RESULTS OF OPERATIONS

Revenue

            The Company had $5.9 million and $13.0 million of revenue for the
three month and six month periods ended June 30, 1998 as compared to $10.0
million and $22.4 million for the same periods in 1997. The revenues recognized
in 1998 and 1997 were related to the Company's Collaboration Agreement dated as
of June 20, 1995 (the "Collaboration Agreement") with LifeScan, Inc., a wholly
owned subsidiary of Johnson & Johnson (hereinafter referred to as Johnson &
Johnson). Revenues in 1998 were comprised of Johnson & Johnson's reimbursement
of its one-half share of pramlintide development expenses incurred by Amylin
during the first six months of the year. Revenues in the first half of 1997 were
comprised of Johnson & Johnson's reimbursement of its one-half share of
pramlintide development expenses incurred by Amylin, as well as a $6.0 million
option fee payment made by Johnson & Johnson in the first quarter and a $3.0
million option fee payment made by Johnson & Johnson in the second quarter.


Operating Expenses

            The Company's total operating expenses for the quarter ended June
30, 1998 decreased to $17.6 million from $21.0 million for the same period in
1997. For the six months ended June 30, 1998, operating expenses decreased to
$38.7 million from $40.4 million for the same period in 1997.
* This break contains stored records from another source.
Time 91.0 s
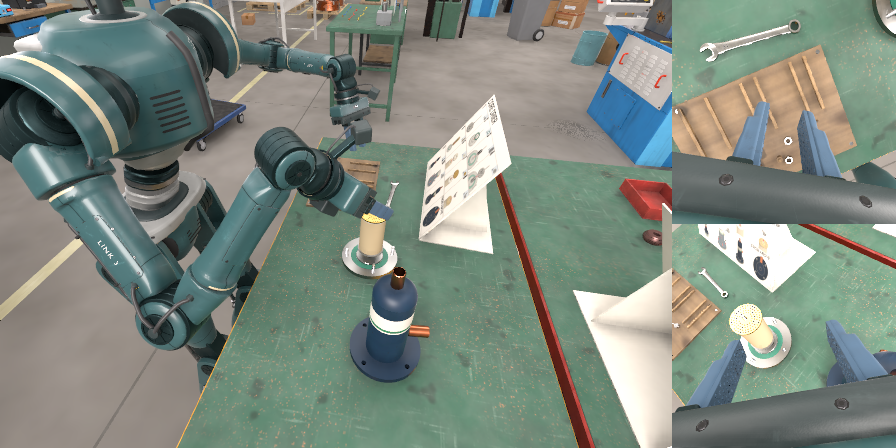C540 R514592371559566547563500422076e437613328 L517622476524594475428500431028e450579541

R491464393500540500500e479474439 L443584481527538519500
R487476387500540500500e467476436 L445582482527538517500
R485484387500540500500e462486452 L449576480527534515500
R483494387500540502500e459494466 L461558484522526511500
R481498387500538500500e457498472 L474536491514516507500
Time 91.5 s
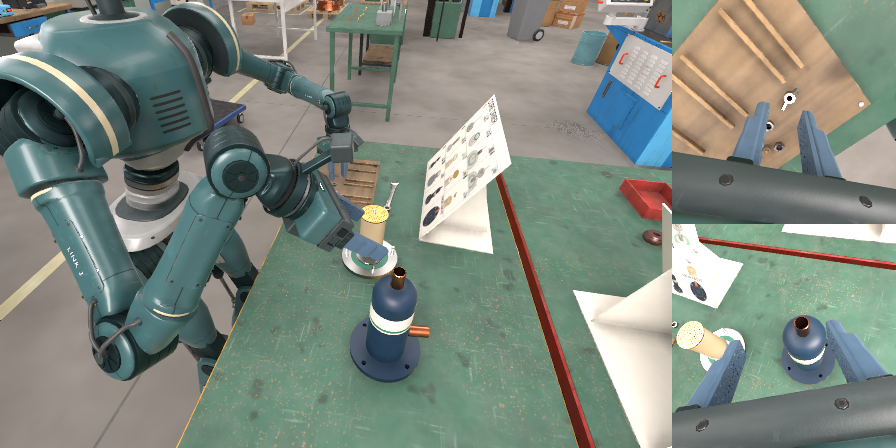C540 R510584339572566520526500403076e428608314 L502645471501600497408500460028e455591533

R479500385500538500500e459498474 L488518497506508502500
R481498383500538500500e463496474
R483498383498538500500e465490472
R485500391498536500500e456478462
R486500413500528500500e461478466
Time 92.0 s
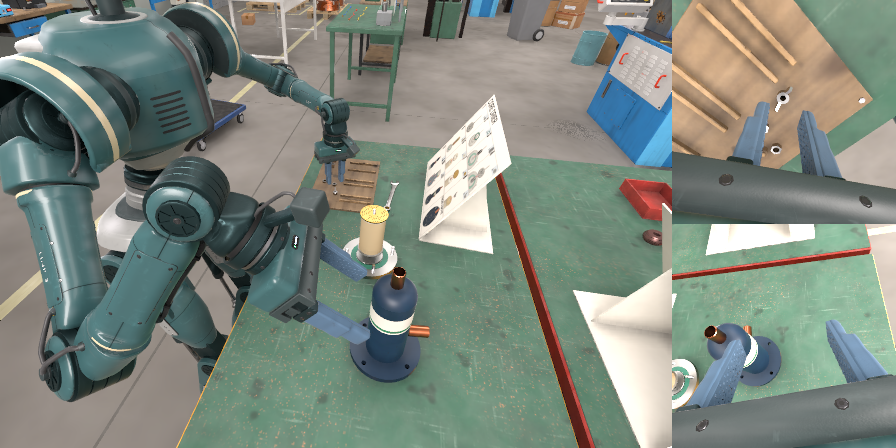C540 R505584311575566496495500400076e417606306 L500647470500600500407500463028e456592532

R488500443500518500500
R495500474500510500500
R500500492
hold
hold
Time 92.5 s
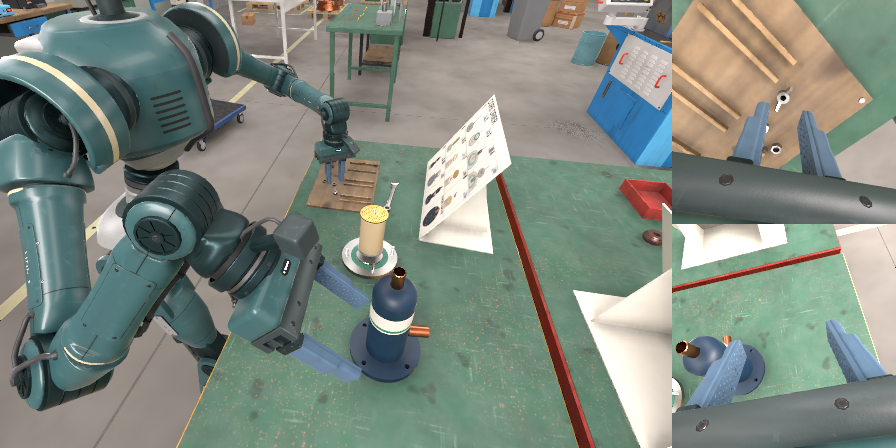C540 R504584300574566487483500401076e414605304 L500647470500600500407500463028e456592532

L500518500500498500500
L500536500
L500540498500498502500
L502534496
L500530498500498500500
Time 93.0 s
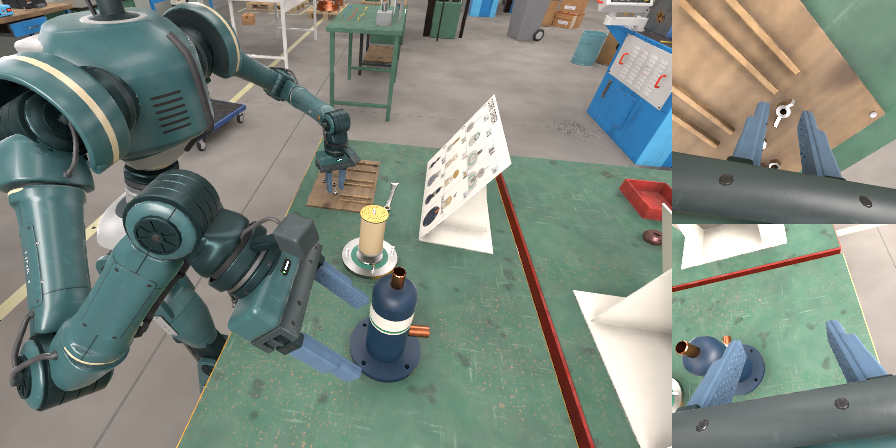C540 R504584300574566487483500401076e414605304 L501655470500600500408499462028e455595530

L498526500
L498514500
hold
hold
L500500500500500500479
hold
            Research and development expenses decreased to $14.2 million for the
three months ended June 30, 1998 as compared to $17.7 million for the same
period in 1997. Research and development expenses for the six months ended June
30, 1998 decreased to $32.4 million from $34.2 million for the same period in
1997. The decrease in these expenditures was primarily due to lower product
development expenditures and reduced spending on the Company's non-pramlintide
research programs. On a year to date basis, spending on 


<PAGE>   10
the Company's pramlintide clinical trials was slightly higher in 1998 than the
costs incurred in 1997 for these activities.
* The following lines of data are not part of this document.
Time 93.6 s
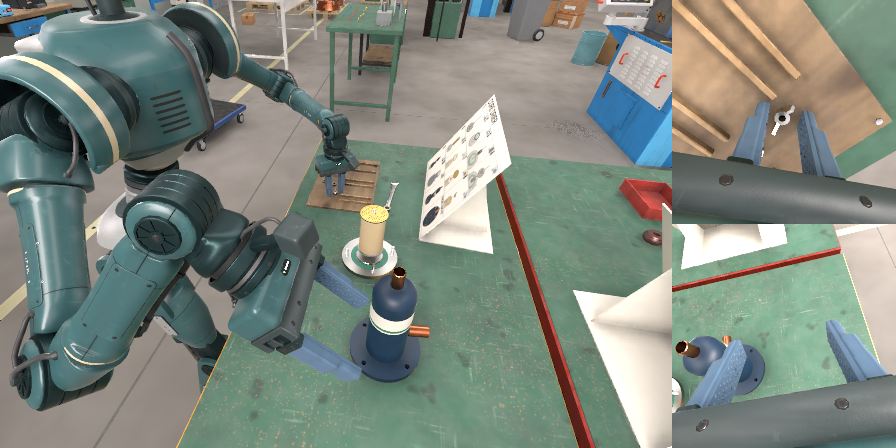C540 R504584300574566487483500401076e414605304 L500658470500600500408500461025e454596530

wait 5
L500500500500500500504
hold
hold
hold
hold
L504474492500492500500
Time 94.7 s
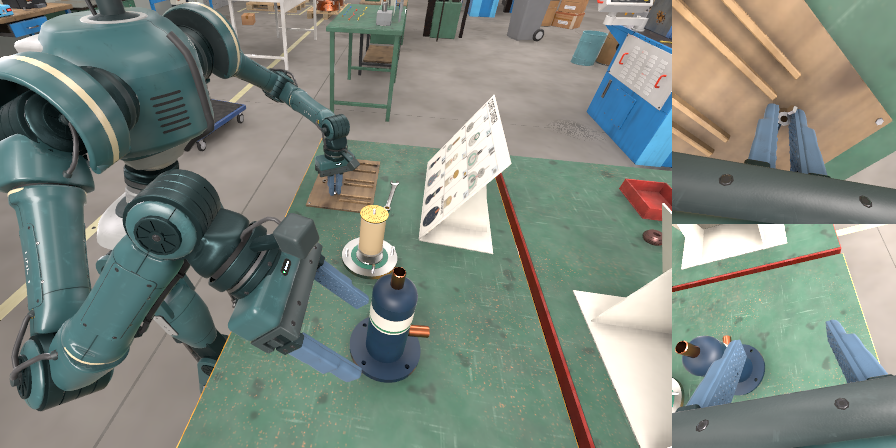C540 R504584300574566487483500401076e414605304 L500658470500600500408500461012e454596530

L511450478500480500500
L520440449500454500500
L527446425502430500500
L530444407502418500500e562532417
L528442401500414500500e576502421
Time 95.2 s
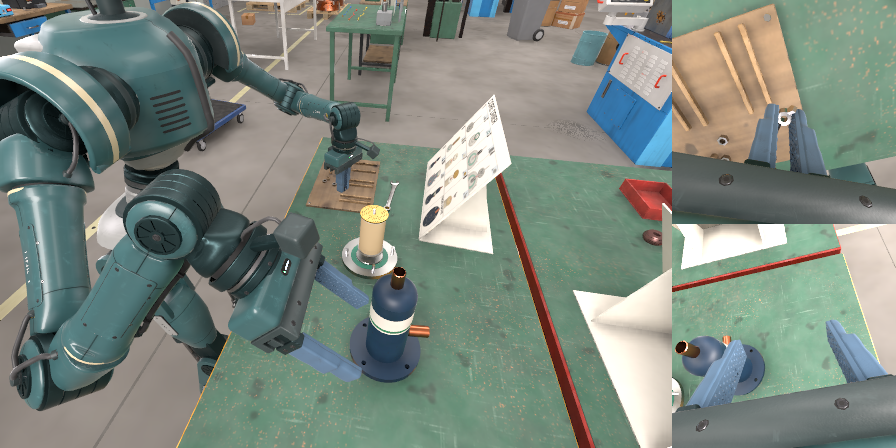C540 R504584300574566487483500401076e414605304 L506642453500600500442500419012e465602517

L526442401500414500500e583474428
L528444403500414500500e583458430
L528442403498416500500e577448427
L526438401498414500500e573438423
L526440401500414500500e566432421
            General and administrative expenses were $3.4 million for the three
months ended June 30, 1998 as well as for the same period in 1997. General and
administrative expenses for the quarter ended June 30, 1998, included however, a
one time deferred compensation charge. The deferred compensation expense
incurred was a non-cash expense of slightly more than $0.3 million which was
recognized as the result of stock option grants. General and administrative
expenses for the six months ended June 30, 1998 increased slightly to $6.3
million from $6.2 million for the same period in 1997, including the one time
non-cash deferred compensation charge.


Other Income and Expense

            Interest and other income is principally comprised of interest
income from investment of the Company's cash reserves. Interest and other income
was $0.3 million for the quarter ended June 30, 1998 as compared to $0.7 million
for the same period in 1997. Interest and other income decreased to $0.8 million
for the six months ended June 30, 1998 from $1.3 million for the same period in
1997. The decrease in interest and other income was primarily due to lower
average cash reserves available for investment for the three months and six
months ended June 30, 1998 as compared to the same periods in 1997.

            Interest and other expense is principally comprised of interest
expense resulting from long-term debt obligations. Debt financing has been
utilized by the Company to acquire laboratory and other equipment, to fund
tenant improvements to the Company's facilities, and for other working capital
purposes. In addition, in accordance with the terms of the Collaboration
Agreement, Johnson & Johnson has advanced Amylin's share of pramlintide
pre-launch marketing expenses incurred since the date of the collaboration.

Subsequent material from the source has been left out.